Conforme Figueiredo, Nobre e Vieira (2001), a escuta do analista não é nem objetiva - coletor de dados - nem subjetiva - como alguém que se envolve emocionalmente ou sofre junto com quem atende. O psicanalista vai escutar um sujeito a ser chamado a decidir sobre a destinação e, consequentemente, o rumo das produções discursivas que ele acolhe em cada movimento discursivo, em cada intervenção.
Está implícito que tomamos a experiência psicanalítica como não redutível ao que é conhecido como a "técnica psicanalítica". Birman (1994), por exemplo, ressalta desta experiência o caráter dialógico centrado na interlocução e Herrmann (2004) afirma que identificar técnica e experiência é a nostalgia de uma origem da psicanálise vinculada aos ideais da ciência natural e leva, segundo ele, ao fetichismo da técnica. Para este autor, se privilegiamos o método na pesquisa, aproximamo-nos da psicanálise como teoria em ação via interpretação. O método psicanalítico seria, sobretudo, heurístico, o que permite pensá-lo na clínica extensa, com o cuidado de não abrir mão do rigor.

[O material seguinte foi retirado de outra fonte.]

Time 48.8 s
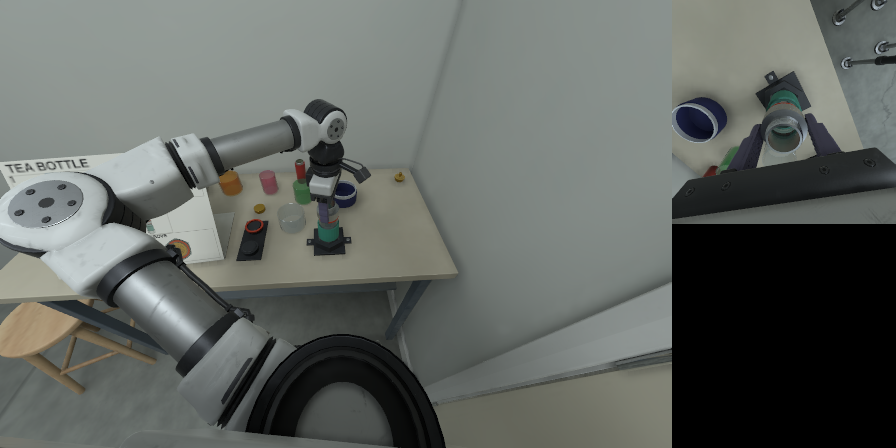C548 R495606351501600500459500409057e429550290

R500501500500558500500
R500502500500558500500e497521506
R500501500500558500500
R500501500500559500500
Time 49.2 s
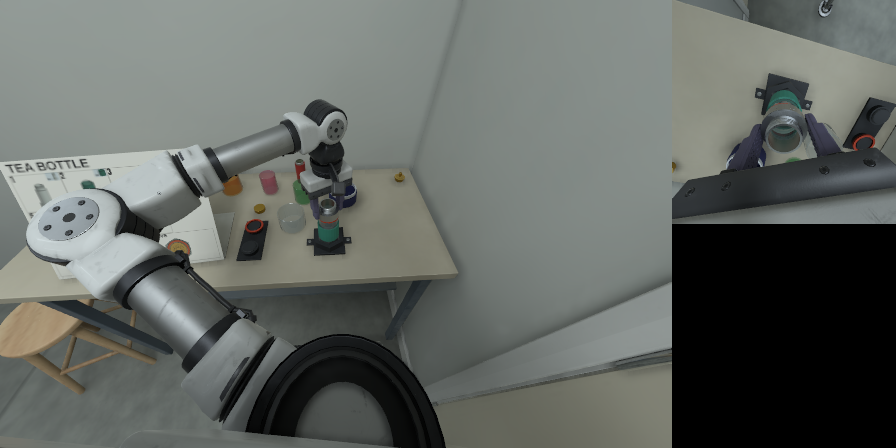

Desvincular a experiência, como Birman, ou o método, como Herrmann, da técnica é uma via para pensar a possibilidade desta experiência fora da clínica particular. Ademais, com Lacan (1966/1998c, p. 71), seguimos a trilha de considerar que com a escuta psicanalítica cria-se a possibilidade da experiência do sujeito do desejo. Sujeito este que não é o eu (consciente), mas o sujeito das produções inconscientes.
Lacan (1958/1998b, p. 758) afirmou também que a psicanálise, no sentido estrito, se aplica como tratamento; porém é possível falar em método psicanalítico quando se "procede à decifração dos significantes, sem considerar nenhuma forma de existência pressuposta do significado", ou seja, uma decifração dos significantes que leve em conta o aspecto inconsciente que intervém na organização deles (Sauret, 2003).
Seguindo estas indicações, pode-se considerar a prática do psicólogo psicanalista no contexto de muitas instituições como uma prática que possui condições para possibilitar esta experiência. Não se trata do tratamento psicanalítico da clínica particular ou individual, até porque não estamos lidando com a associação livre da forma como se pode fazê-lo no atendimento clínico individual. Porém, pensar a possibilidade de intervenção implica, desde o princípio, o tratamento dos significantes fora de sua relação suposta com um significado pré-determinado e implica também o fenômeno (fato) que orienta o manejo desta experiência: a transferência.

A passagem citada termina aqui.